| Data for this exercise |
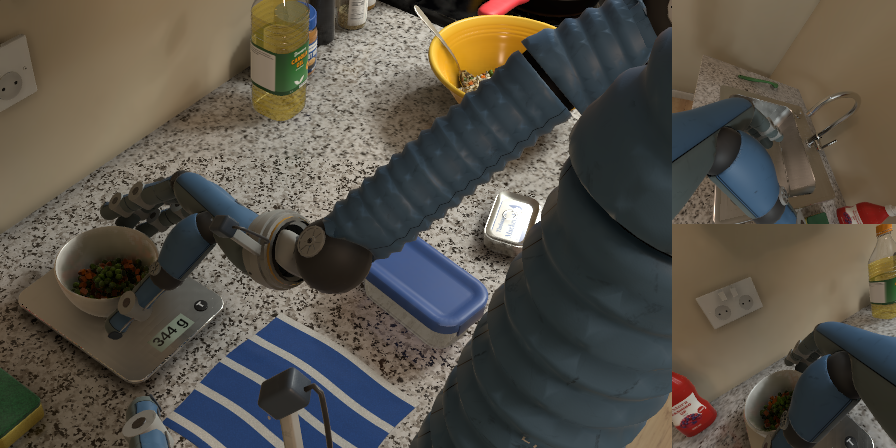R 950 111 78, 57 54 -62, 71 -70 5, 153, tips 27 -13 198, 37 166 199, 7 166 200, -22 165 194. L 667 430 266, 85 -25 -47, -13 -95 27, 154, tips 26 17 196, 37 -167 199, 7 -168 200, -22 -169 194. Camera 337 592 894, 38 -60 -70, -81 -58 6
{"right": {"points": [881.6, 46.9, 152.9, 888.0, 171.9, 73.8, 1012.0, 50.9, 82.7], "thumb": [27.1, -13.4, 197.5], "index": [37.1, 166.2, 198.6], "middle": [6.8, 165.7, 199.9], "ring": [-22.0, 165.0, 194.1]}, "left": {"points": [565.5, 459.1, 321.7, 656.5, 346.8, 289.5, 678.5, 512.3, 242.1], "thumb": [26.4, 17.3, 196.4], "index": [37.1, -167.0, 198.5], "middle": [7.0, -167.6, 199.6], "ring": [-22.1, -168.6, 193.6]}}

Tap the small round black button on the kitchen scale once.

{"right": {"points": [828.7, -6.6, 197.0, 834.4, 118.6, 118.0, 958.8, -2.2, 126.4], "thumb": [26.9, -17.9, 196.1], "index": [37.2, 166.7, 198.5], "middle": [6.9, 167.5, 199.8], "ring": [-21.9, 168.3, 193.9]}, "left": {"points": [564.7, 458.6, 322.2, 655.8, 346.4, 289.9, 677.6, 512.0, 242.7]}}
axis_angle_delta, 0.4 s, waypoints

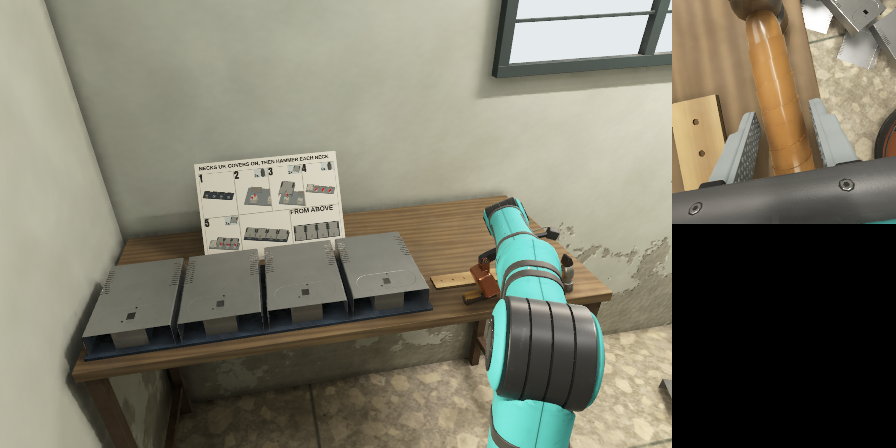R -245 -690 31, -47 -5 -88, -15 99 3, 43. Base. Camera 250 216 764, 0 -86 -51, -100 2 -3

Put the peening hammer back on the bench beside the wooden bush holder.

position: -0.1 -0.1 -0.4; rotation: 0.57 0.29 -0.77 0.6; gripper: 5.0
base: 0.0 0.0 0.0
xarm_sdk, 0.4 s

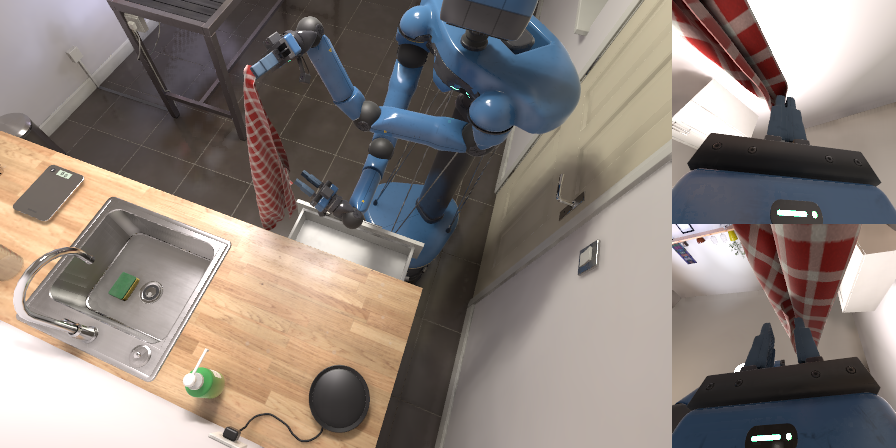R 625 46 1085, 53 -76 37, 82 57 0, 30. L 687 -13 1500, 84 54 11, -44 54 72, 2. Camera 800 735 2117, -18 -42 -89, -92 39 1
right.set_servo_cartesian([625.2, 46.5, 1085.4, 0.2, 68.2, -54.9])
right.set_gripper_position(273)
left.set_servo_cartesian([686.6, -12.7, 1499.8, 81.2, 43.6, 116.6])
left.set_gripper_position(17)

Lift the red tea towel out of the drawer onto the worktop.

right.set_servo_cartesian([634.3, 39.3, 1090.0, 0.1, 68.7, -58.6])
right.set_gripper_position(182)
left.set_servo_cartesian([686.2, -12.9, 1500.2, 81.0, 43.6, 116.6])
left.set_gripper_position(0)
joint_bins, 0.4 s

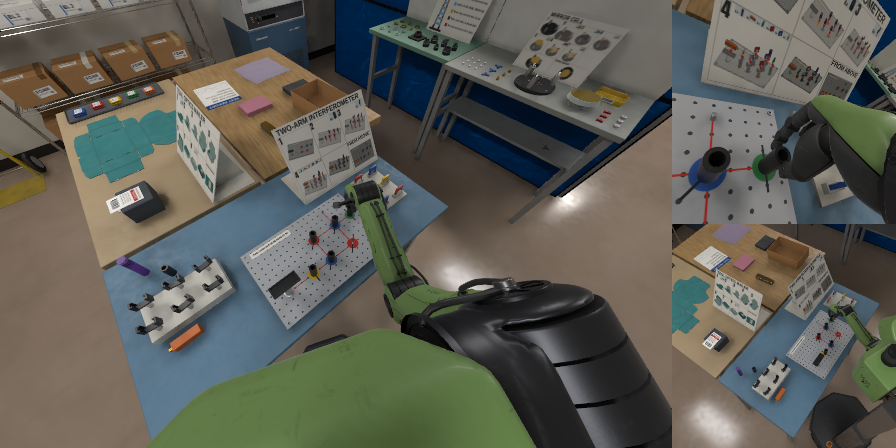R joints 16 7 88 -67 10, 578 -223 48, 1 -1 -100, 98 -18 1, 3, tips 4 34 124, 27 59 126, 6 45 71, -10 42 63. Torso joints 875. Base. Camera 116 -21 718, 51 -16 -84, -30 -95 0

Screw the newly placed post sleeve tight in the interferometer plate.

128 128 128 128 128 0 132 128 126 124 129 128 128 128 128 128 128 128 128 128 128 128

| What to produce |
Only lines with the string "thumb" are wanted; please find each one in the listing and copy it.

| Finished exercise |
{"right": {"points": [881.6, 46.9, 152.9, 888.0, 171.9, 73.8, 1012.0, 50.9, 82.7], "thumb": [27.1, -13.4, 197.5], "index": [37.1, 166.2, 198.6], "middle": [6.8, 165.7, 199.9], "ring": [-22.0, 165.0, 194.1]}, "left": {"points": [565.5, 459.1, 321.7, 656.5, 346.8, 289.5, 678.5, 512.3, 242.1], "thumb": [26.4, 17.3, 196.4], "index": [37.1, -167.0, 198.5], "middle": [7.0, -167.6, 199.6], "ring": [-22.1, -168.6, 193.6]}}
{"right": {"points": [828.7, -6.6, 197.0, 834.4, 118.6, 118.0, 958.8, -2.2, 126.4], "thumb": [26.9, -17.9, 196.1], "index": [37.2, 166.7, 198.5], "middle": [6.9, 167.5, 199.8], "ring": [-21.9, 168.3, 193.9]}, "left": {"points": [564.7, 458.6, 322.2, 655.8, 346.4, 289.9, 677.6, 512.0, 242.7]}}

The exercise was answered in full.